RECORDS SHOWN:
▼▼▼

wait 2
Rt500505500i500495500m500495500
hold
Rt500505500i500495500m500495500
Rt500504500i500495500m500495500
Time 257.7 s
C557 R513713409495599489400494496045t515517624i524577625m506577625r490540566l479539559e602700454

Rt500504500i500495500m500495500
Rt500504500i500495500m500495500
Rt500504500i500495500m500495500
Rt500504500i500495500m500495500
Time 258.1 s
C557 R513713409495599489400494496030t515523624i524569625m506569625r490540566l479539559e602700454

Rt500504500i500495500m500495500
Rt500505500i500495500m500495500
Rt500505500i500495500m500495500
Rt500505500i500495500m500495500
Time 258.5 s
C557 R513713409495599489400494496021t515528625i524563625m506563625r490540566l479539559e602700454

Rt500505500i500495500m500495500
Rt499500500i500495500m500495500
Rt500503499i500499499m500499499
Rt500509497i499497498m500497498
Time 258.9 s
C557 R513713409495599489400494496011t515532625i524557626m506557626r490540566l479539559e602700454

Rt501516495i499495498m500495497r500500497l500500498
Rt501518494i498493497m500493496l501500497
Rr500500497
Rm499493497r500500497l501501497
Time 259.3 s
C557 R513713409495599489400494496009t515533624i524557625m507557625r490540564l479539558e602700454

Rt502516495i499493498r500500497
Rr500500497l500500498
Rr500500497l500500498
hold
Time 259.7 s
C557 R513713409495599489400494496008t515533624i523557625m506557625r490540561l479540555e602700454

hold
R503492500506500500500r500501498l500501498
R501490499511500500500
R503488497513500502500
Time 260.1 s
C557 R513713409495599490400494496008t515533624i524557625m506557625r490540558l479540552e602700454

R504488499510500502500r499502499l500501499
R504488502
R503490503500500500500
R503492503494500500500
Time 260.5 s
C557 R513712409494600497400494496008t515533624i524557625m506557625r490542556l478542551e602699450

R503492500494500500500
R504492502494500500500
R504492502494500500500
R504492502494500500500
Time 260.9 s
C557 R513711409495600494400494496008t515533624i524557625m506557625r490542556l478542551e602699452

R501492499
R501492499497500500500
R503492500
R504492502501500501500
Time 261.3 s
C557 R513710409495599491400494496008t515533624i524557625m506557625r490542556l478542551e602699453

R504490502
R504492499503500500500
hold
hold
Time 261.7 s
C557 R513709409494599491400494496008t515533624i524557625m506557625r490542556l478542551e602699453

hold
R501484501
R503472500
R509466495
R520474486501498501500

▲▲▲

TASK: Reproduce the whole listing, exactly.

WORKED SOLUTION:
wait 2
Rt500505500i500495500m500495500
hold
Rt500505500i500495500m500495500
Rt500504500i500495500m500495500
Time 257.7 s
C557 R513713409495599489400494496045t515517624i524577625m506577625r490540566l479539559e602700454

Rt500504500i500495500m500495500
Rt500504500i500495500m500495500
Rt500504500i500495500m500495500
Rt500504500i500495500m500495500
Time 258.1 s
C557 R513713409495599489400494496030t515523624i524569625m506569625r490540566l479539559e602700454

Rt500504500i500495500m500495500
Rt500505500i500495500m500495500
Rt500505500i500495500m500495500
Rt500505500i500495500m500495500
Time 258.5 s
C557 R513713409495599489400494496021t515528625i524563625m506563625r490540566l479539559e602700454

Rt500505500i500495500m500495500
Rt499500500i500495500m500495500
Rt500503499i500499499m500499499
Rt500509497i499497498m500497498
Time 258.9 s
C557 R513713409495599489400494496011t515532625i524557626m506557626r490540566l479539559e602700454

Rt501516495i499495498m500495497r500500497l500500498
Rt501518494i498493497m500493496l501500497
Rr500500497
Rm499493497r500500497l501501497
Time 259.3 s
C557 R513713409495599489400494496009t515533624i524557625m507557625r490540564l479539558e602700454

Rt502516495i499493498r500500497
Rr500500497l500500498
Rr500500497l500500498
hold
Time 259.7 s
C557 R513713409495599489400494496008t515533624i523557625m506557625r490540561l479540555e602700454

hold
R503492500506500500500r500501498l500501498
R501490499511500500500
R503488497513500502500
Time 260.1 s
C557 R513713409495599490400494496008t515533624i524557625m506557625r490540558l479540552e602700454

R504488499510500502500r499502499l500501499
R504488502
R503490503500500500500
R503492503494500500500
Time 260.5 s
C557 R513712409494600497400494496008t515533624i524557625m506557625r490542556l478542551e602699450

R503492500494500500500
R504492502494500500500
R504492502494500500500
R504492502494500500500
Time 260.9 s
C557 R513711409495600494400494496008t515533624i524557625m506557625r490542556l478542551e602699452

R501492499
R501492499497500500500
R503492500
R504492502501500501500
Time 261.3 s
C557 R513710409495599491400494496008t515533624i524557625m506557625r490542556l478542551e602699453

R504490502
R504492499503500500500
hold
hold
Time 261.7 s
C557 R513709409494599491400494496008t515533624i524557625m506557625r490542556l478542551e602699453

hold
R501484501
R503472500
R509466495
R520474486501498501500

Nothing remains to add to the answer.